You can install the Rust toolchain on every platform that Rust supports by using the rustup installer tool, which you can find at http://www.rust-lang.org/install.html.

On Windows, double-click on the rustup-init.exe file to install the Rust binaries and dependencies. Rust's installation directory (which by default is C:\Users\username\.cargo\bin) is automatically added to the search path for executables. Additionally you may need the C++ build tools for Visual Studio 2013 or later, which you can download from http://landinghub.visualstudio.com/visual-cpp-build-tools.

On Linux and OS X, run the following command in your shell:

curl https://sh.rustup.rs -sSf | sh

This installs the Rust toolchain in /home/username/.cargo/bin by default.

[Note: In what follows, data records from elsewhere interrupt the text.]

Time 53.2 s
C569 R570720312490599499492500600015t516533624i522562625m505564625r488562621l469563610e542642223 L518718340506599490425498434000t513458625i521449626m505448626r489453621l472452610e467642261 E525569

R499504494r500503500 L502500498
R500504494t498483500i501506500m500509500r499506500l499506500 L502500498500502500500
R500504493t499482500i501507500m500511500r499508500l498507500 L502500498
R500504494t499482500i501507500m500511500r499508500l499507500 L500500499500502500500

Verify the correctness of the installation by showing Rust's version by typing rustc -V or rustc - -version in a console, which produces output like the following:

Rust can be uninstalled by running the following command:

rustup self uninstall  

The rustup tool enables you to easily switch between stable, beta, and nightly compilers and keep them updated. Moreover, it makes cross-compiling simpler with binary builds of the Standard Library for common platforms.

At https://forge.rust-lang.org/platform-support.html is a list of all the platforms on which Rust can run.

A bare metal stack called zinc for running Rust in embedded environments can be found at http://zinc.rs/; at this moment only the ARM architecture is supported.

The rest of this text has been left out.